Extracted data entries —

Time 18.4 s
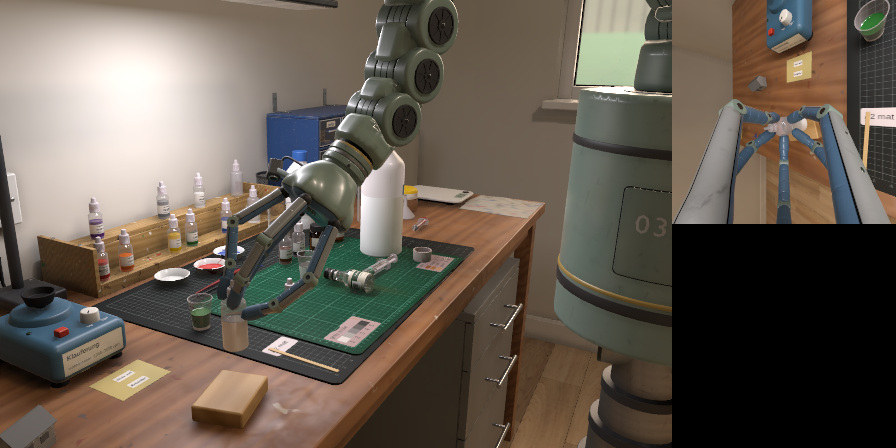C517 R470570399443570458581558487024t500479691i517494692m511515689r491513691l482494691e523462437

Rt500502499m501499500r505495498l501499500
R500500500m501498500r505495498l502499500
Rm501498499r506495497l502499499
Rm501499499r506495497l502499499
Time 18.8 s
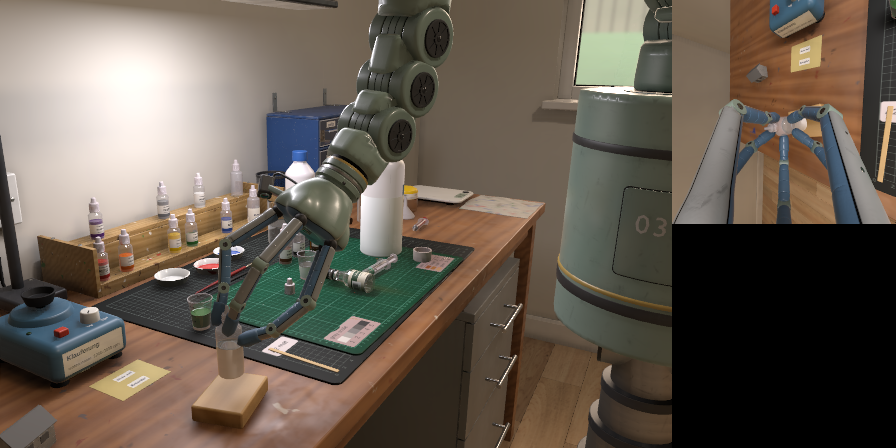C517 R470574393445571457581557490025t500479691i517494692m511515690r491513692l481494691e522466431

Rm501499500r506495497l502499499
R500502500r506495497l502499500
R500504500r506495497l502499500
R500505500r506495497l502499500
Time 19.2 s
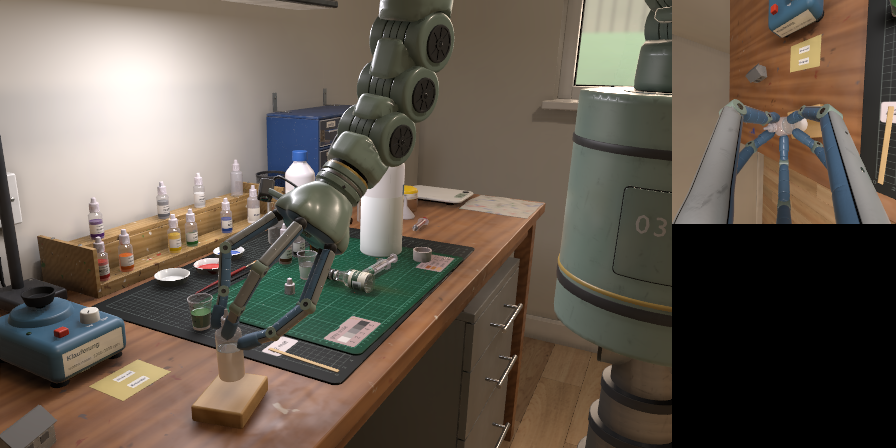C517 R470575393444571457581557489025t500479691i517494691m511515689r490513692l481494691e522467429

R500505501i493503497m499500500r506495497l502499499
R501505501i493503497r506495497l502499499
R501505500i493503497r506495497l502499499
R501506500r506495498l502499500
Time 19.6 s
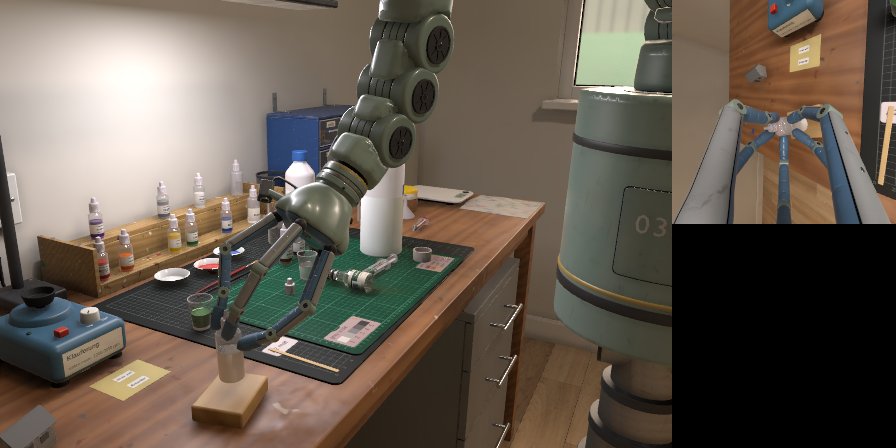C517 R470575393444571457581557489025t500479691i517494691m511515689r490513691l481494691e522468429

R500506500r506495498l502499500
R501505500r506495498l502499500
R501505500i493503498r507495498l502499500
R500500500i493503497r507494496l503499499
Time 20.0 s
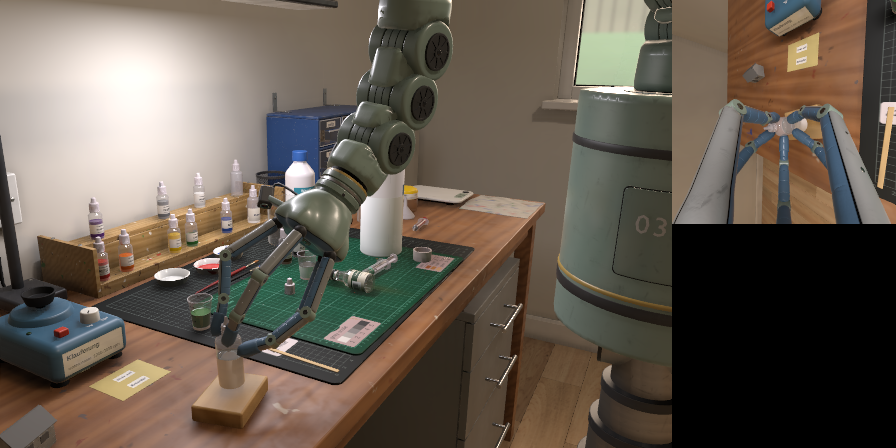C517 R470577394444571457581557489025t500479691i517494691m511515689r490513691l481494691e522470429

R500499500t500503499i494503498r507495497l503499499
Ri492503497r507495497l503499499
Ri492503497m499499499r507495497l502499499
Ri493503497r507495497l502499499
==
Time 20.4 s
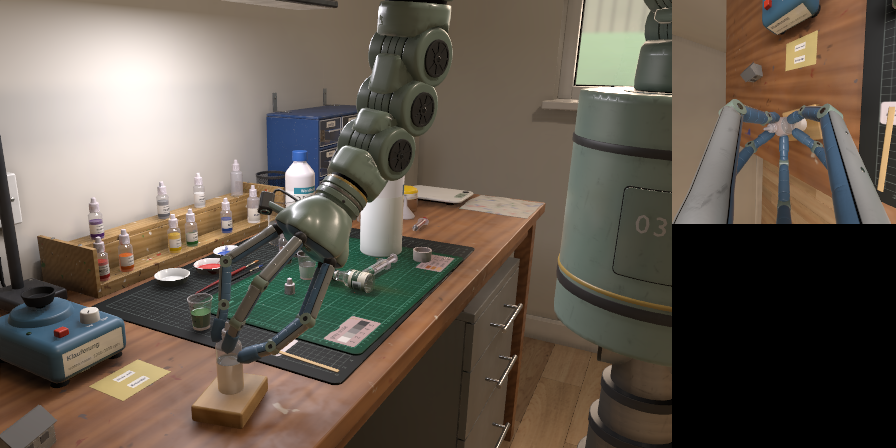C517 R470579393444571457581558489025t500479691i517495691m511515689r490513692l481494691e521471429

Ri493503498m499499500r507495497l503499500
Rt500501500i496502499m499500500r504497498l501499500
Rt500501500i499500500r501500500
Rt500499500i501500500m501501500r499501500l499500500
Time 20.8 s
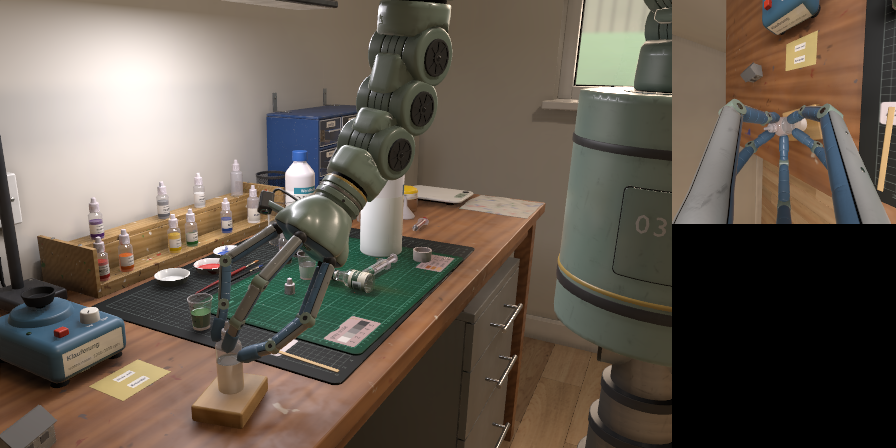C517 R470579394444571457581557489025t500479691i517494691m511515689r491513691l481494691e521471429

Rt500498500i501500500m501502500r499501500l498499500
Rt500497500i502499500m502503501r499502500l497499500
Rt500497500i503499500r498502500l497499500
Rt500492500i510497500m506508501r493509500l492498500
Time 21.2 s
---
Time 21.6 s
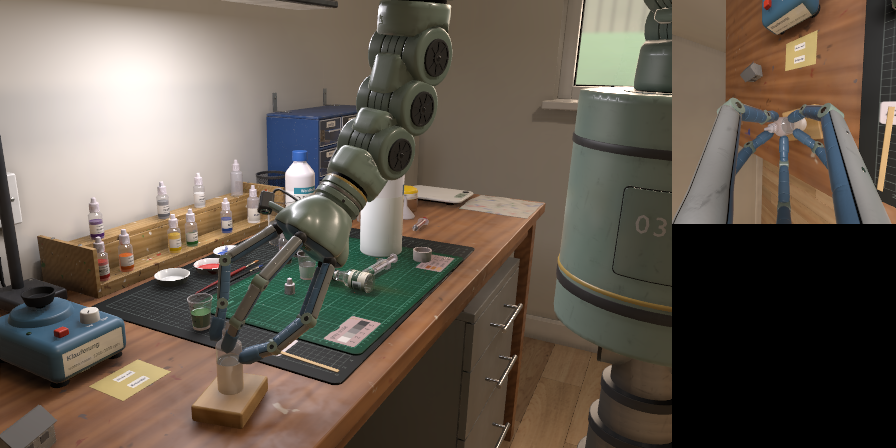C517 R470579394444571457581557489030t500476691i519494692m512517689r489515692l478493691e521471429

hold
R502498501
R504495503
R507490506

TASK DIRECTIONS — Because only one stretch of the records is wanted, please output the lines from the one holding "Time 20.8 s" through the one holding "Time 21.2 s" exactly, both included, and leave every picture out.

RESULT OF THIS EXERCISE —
Time 20.8 s
C517 R470579394444571457581557489025t500479691i517494691m511515689r491513691l481494691e521471429

Rt500498500i501500500m501502500r499501500l498499500
Rt500497500i502499500m502503501r499502500l497499500
Rt500497500i503499500r498502500l497499500
Rt500492500i510497500m506508501r493509500l492498500
Time 21.2 s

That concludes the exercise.